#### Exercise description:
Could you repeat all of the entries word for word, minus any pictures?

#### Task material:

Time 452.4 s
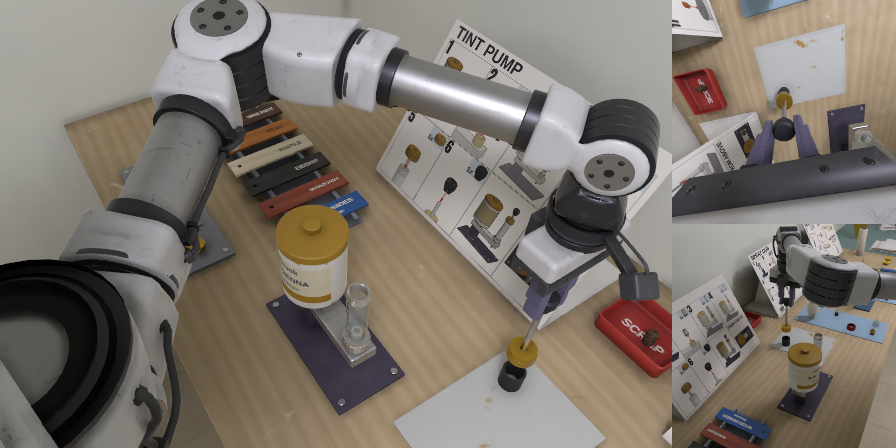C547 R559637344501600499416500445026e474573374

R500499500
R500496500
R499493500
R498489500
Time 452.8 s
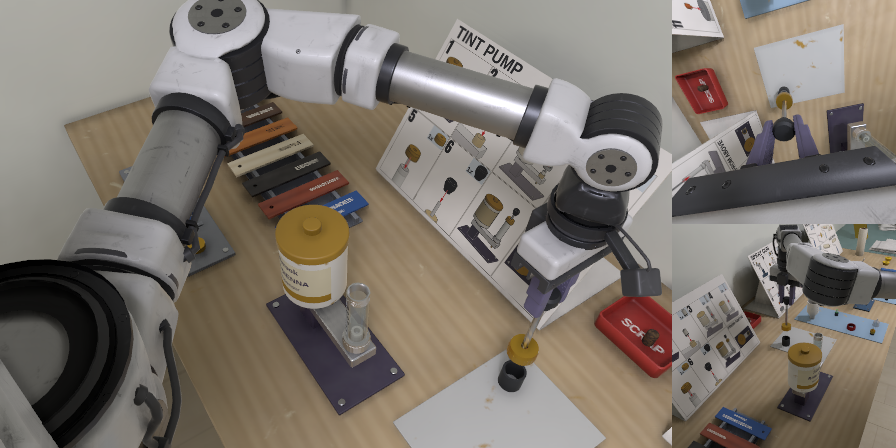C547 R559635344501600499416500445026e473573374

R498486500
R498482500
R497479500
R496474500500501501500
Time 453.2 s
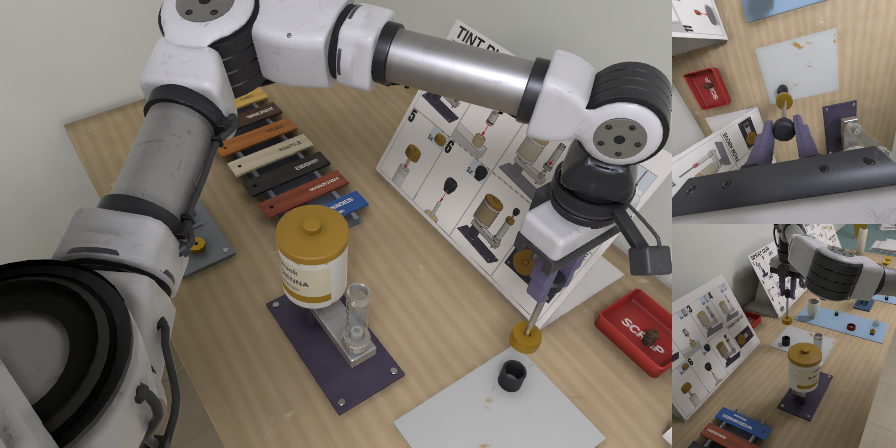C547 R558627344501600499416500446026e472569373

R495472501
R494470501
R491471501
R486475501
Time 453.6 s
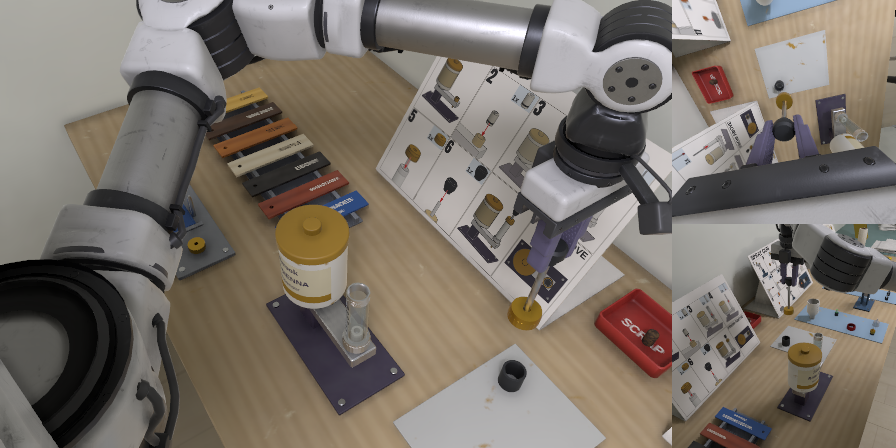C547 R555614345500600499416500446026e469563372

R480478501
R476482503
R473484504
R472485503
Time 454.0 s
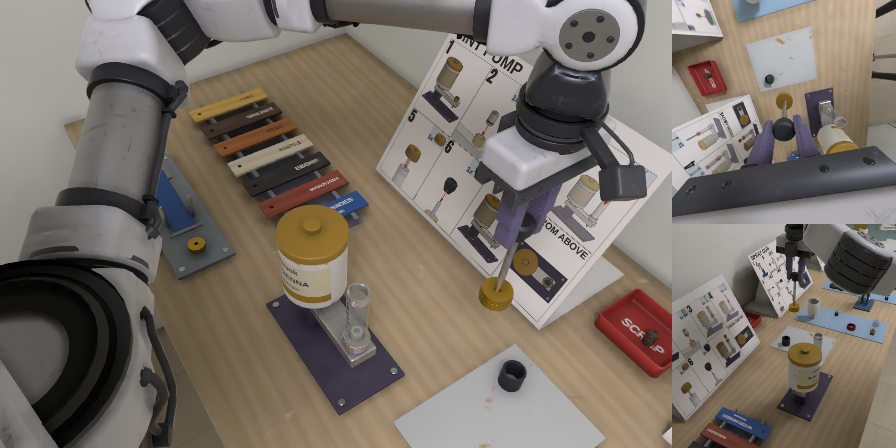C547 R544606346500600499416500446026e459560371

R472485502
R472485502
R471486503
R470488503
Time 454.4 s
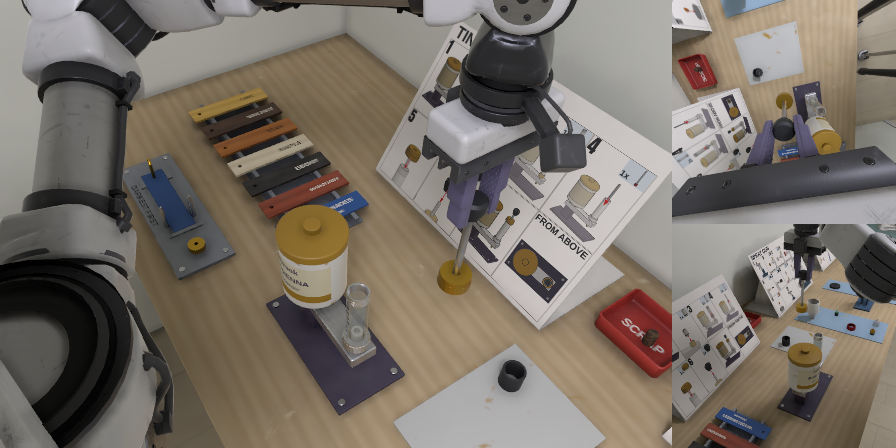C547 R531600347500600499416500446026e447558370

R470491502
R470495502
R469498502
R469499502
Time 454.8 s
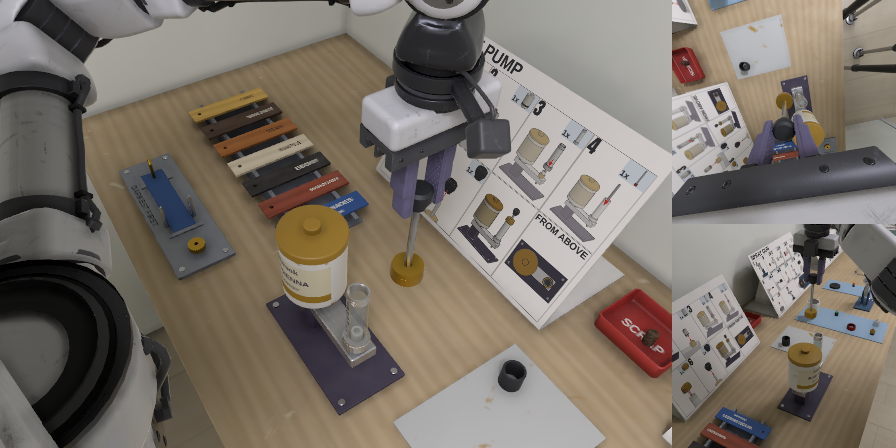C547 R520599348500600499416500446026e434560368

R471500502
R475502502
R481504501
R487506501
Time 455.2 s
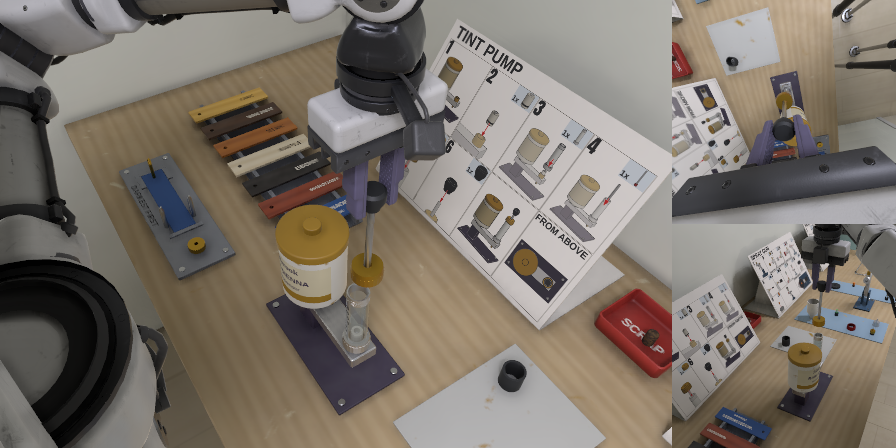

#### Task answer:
Time 452.4 s
C547 R559637344501600499416500445026e474573374

R500499500
R500496500
R499493500
R498489500
Time 452.8 s
C547 R559635344501600499416500445026e473573374

R498486500
R498482500
R497479500
R496474500500501501500
Time 453.2 s
C547 R558627344501600499416500446026e472569373

R495472501
R494470501
R491471501
R486475501
Time 453.6 s
C547 R555614345500600499416500446026e469563372

R480478501
R476482503
R473484504
R472485503
Time 454.0 s
C547 R544606346500600499416500446026e459560371

R472485502
R472485502
R471486503
R470488503
Time 454.4 s
C547 R531600347500600499416500446026e447558370

R470491502
R470495502
R469498502
R469499502
Time 454.8 s
C547 R520599348500600499416500446026e434560368

R471500502
R475502502
R481504501
R487506501
Time 455.2 s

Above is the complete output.